A single 5520 has 48 copper 10/100/1000M bit/sec ports and four small form-factor pluggable ports. The backplane supports up to eight switches in a stack with 40G bit/sec throughput into and out of each switch. The performance of both a single switch and a three-switch stack was acceptable, but not exceptional. (See How we did it .)

There was line rate performance at Layer 2 with a single switch with all packet sizes. But performance degraded somewhat as the packet size increased with Layer 3 switching. Here we saw line rate throughput for 64- to 512-byte packets, but throughput decreased to 82% of line rate as the packet size increased to 1,518 bytes.

Latency values for a single switch ranged from about 10 microsec in the best case (with 64-byte packets) to 200 microsec (with 1,518-byte packets) when the switch was near full capacity. This is most likely because of the increased overhead of the internal chipset that chops packets into smaller units and then switches them across the backplane.

With three switches, we pumped as much as 130G bit/sec (64-byte packets) and as little as 72G bit/sec (1,518-byte packets) through the stack in a full mesh configuration. Layer 3 forwarding performance decreased as the packet size increased, as well. This amount of stack bandwidth should be adequate for most enterprise network applications with the exception of a highly utilized core network. Latency measurements for the stack were similar to the single switch test results.

The benefit of Layer 3 switching - in spite of the slight performance hit - is that it allows an administrator to configure an IP subnet for each port and/or virtual LAN (VLAN ) in the switch. This is a great way to segregate network devices and minimize Ethernet broadcast traffic, but the only way to let the stack or other network devices know that other subnets exist is by configuring static routes. This can quickly become an administrative nightmare. Therefore, Layer 3 switching is best used when most routes are contiguous and can be summarized by a few addresses. Routing protocol support (which Nortel says is coming, but won't say when) would relieve this limitation.

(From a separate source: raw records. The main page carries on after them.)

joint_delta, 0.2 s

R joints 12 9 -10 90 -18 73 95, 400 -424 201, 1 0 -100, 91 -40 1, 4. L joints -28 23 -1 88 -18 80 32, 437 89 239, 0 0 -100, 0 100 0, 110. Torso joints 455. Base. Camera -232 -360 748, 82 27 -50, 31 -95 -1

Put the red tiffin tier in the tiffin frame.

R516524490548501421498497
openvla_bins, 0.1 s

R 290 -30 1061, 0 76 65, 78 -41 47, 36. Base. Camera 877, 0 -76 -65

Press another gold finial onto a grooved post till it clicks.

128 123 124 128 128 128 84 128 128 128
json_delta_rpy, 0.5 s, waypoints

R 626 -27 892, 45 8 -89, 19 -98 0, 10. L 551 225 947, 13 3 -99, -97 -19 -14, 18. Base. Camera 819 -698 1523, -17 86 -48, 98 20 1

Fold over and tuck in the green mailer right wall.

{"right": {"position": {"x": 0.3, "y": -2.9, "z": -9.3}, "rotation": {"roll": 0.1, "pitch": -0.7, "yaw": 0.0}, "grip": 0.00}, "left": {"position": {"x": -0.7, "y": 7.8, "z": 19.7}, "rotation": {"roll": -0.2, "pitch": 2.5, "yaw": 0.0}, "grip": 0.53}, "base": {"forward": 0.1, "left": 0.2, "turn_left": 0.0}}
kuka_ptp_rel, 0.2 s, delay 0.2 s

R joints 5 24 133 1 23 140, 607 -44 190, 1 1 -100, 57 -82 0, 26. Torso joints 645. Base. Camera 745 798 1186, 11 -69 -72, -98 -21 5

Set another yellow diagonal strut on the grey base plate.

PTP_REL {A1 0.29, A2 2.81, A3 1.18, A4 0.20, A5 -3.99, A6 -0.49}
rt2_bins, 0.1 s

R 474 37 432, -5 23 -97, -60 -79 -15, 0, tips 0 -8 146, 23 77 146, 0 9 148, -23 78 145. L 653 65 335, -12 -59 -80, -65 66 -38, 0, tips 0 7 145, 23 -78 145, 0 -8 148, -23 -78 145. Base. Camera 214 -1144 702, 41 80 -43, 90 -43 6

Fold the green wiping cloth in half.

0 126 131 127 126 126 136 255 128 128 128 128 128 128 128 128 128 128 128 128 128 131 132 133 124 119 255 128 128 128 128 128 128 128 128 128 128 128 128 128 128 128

The reboot times for the 5520 in stand-alone and stack configuration is acceptable at less than 90 seconds.

The 5520 has a rich set of QoS features such as 802.1p VLAN tagging priority and Differentiated Services . Each port can have as many as eight egress queues. The number of queues per port is configured globally, which requires a reboot. We tested 802.1p priority queuing on both a single switch and a three-switch stack. It prioritized both packet loss and latency of the various tagged flows through the switches.